CD137⁺ TILs within the ovarian cancer tumor microenvironment have a phenotype indicative of exhaustion. CyTOF analysis was performed on human ovarian tumor digests and analyzed via biaxial gating. (A) metaPhenoGraph heatmap (same samples and setup as in Figure 1) displaying markers mainly of activation, co-stimulation, and exhaustion. Experiment was conducted twice (n = 5). (B) Frequencies of exhaustion markers TIGIT, EOMES, and CD39 in CD137⁺ versus CD137⁻ TILs (n = 11). Experiment was repeated three times. (C) Representative gating of EOMES^hiT–bet^lo and EOMES^hi T-bet^lo in CD137⁺ and CD137⁻ live CD3⁺CD45⁺ TILs. (D) EOMES^hiT–bet^lo and EOMES^hi T-bet^lo frequencies in CD137⁺ and CD137⁻ TILs (n = 7). Experiment was performed independently twice.
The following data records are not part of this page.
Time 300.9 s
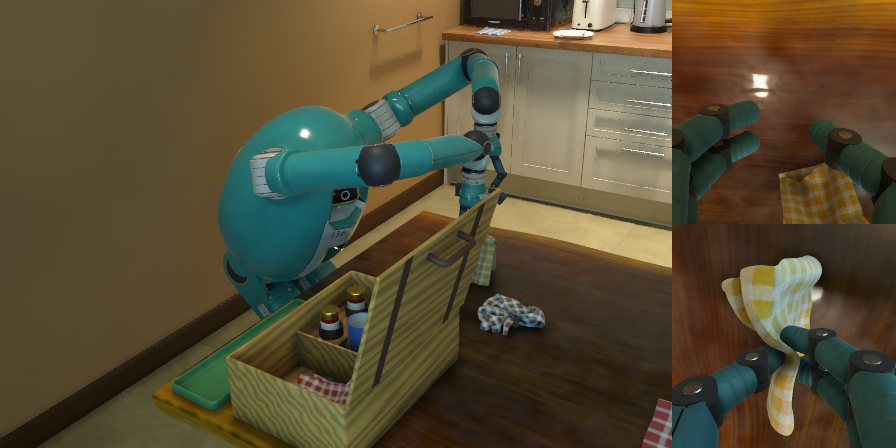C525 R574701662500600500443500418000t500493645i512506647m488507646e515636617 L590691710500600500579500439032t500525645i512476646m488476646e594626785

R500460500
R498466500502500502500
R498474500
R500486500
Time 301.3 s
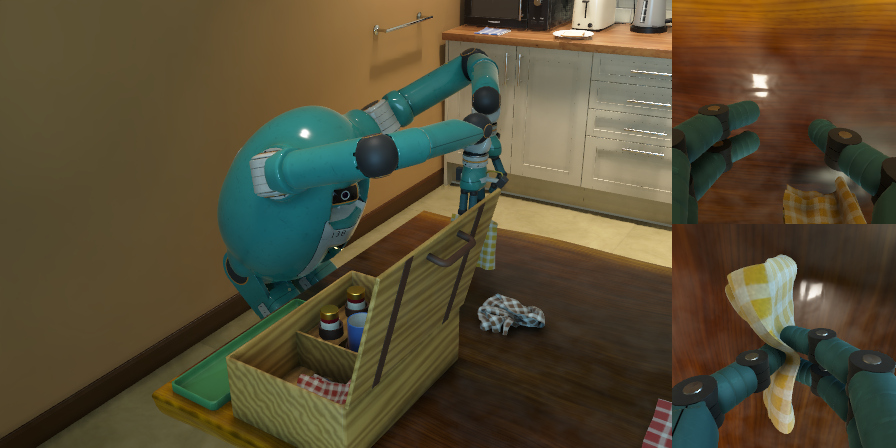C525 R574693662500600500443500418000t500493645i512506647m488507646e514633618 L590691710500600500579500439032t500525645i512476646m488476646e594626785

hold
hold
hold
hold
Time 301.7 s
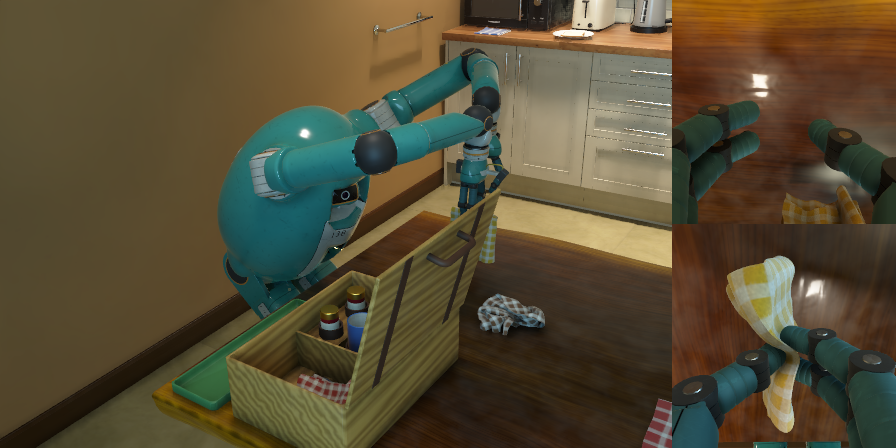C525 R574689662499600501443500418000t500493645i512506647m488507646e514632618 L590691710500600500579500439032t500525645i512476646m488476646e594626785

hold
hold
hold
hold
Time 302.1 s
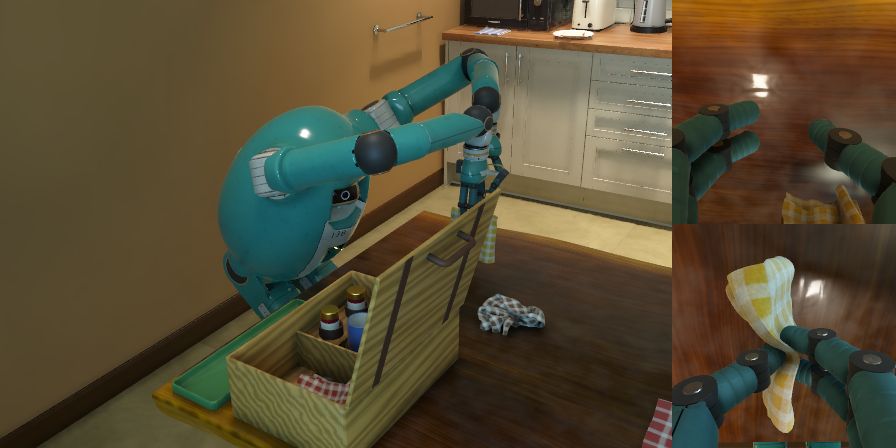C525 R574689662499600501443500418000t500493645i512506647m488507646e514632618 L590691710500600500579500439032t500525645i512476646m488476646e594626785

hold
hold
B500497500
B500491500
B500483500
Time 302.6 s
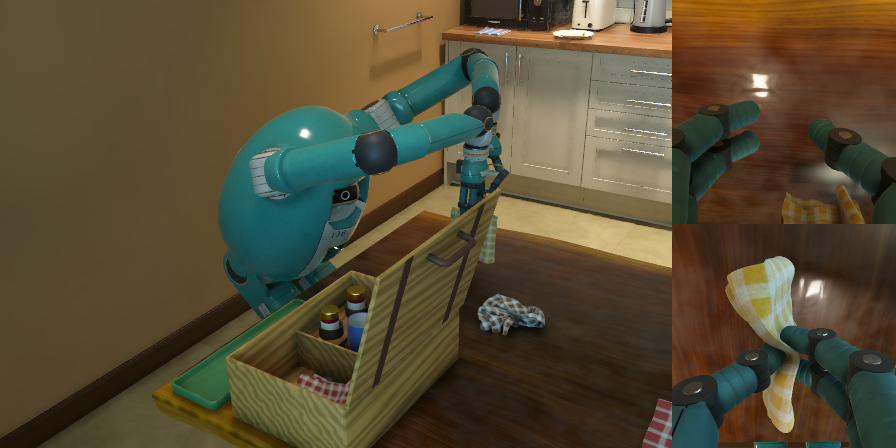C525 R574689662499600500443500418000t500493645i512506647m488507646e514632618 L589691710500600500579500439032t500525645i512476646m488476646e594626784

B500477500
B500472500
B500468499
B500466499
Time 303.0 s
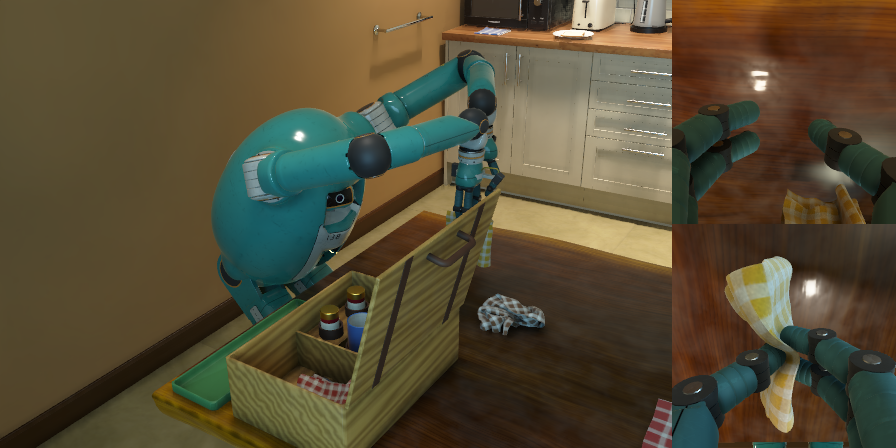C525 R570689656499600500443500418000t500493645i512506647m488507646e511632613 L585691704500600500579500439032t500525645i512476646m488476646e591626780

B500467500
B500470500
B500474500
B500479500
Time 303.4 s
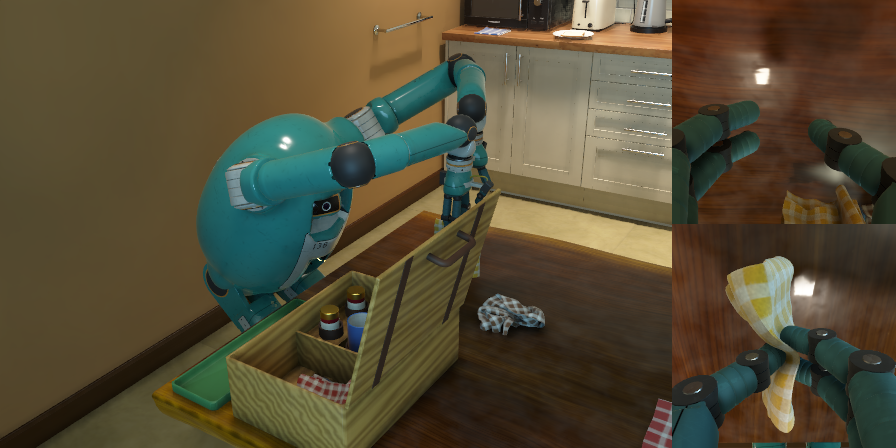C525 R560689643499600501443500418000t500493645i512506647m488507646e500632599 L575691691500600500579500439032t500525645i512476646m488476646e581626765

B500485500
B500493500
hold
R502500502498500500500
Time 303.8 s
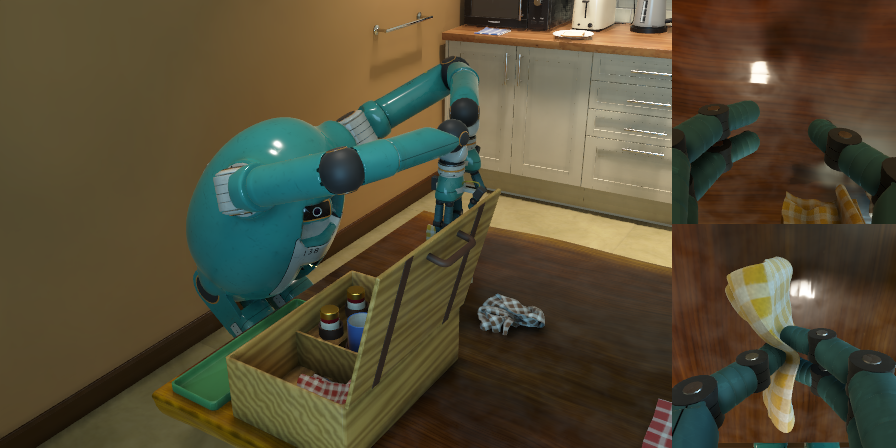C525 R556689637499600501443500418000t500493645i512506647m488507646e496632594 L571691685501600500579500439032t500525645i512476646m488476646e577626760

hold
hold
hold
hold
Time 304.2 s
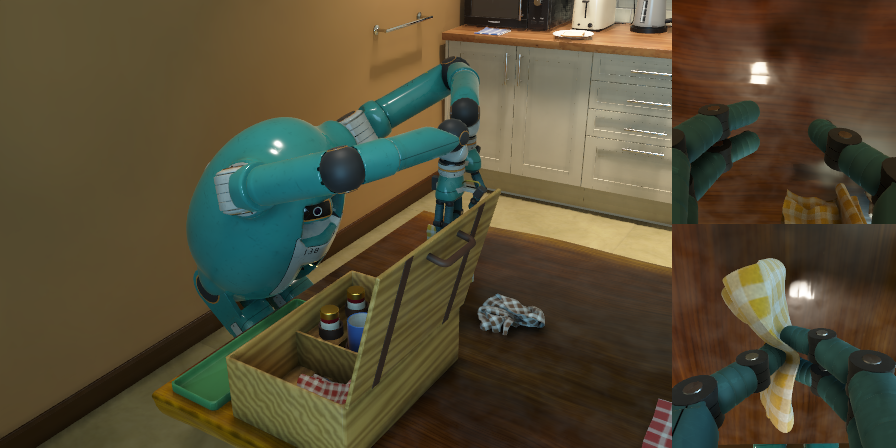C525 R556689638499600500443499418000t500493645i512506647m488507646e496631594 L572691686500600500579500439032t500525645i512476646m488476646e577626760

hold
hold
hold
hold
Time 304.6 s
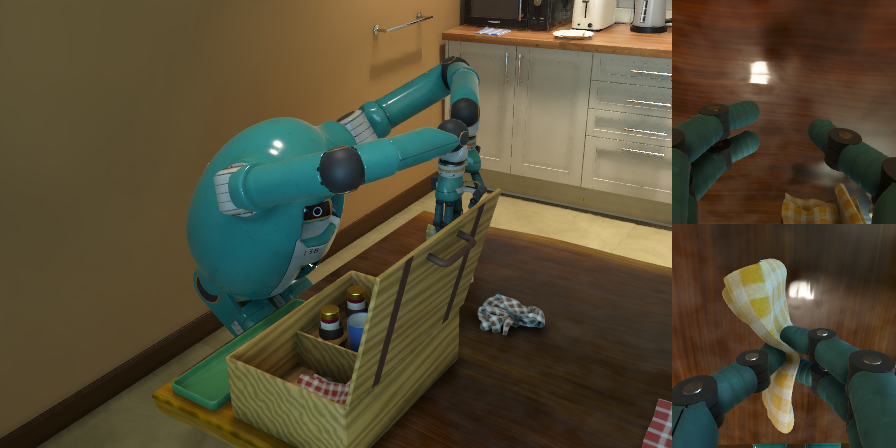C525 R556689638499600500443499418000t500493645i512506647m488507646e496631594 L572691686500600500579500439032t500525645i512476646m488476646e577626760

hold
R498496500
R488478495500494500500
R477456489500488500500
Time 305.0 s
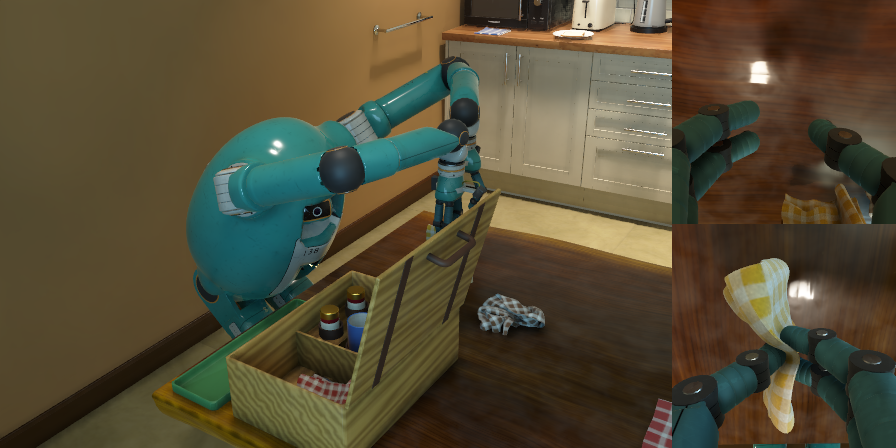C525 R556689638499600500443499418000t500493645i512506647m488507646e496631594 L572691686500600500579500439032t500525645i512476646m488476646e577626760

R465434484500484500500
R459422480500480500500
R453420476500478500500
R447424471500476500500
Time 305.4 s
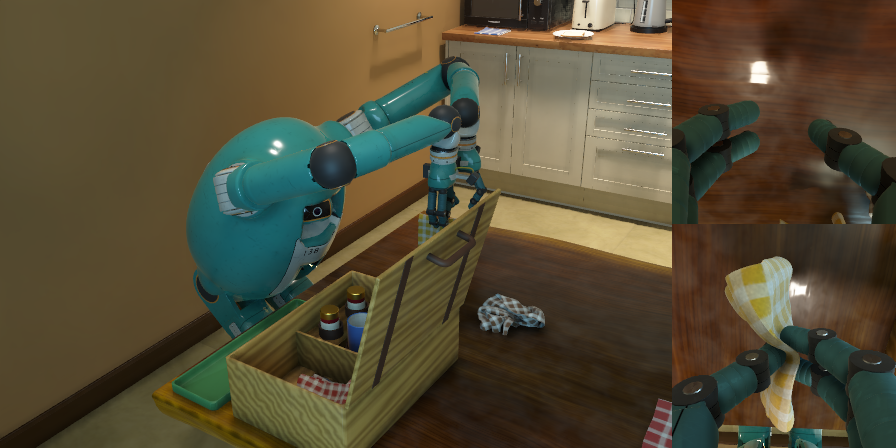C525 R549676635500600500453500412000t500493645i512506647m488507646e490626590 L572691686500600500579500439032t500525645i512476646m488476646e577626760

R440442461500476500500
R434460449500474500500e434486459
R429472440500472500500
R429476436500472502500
The Student’s two-tailed, paired t-test was run to determine statistical significance. NS represents a P-value > 0.050, (*) represents a P-value ≤ 0.050, (**) represents a P-value <0.01, (***) represents a P-value < 0.001, (****) represents a P-value < 0.0001, error bars are 95% confidence interval with center values representing the mean.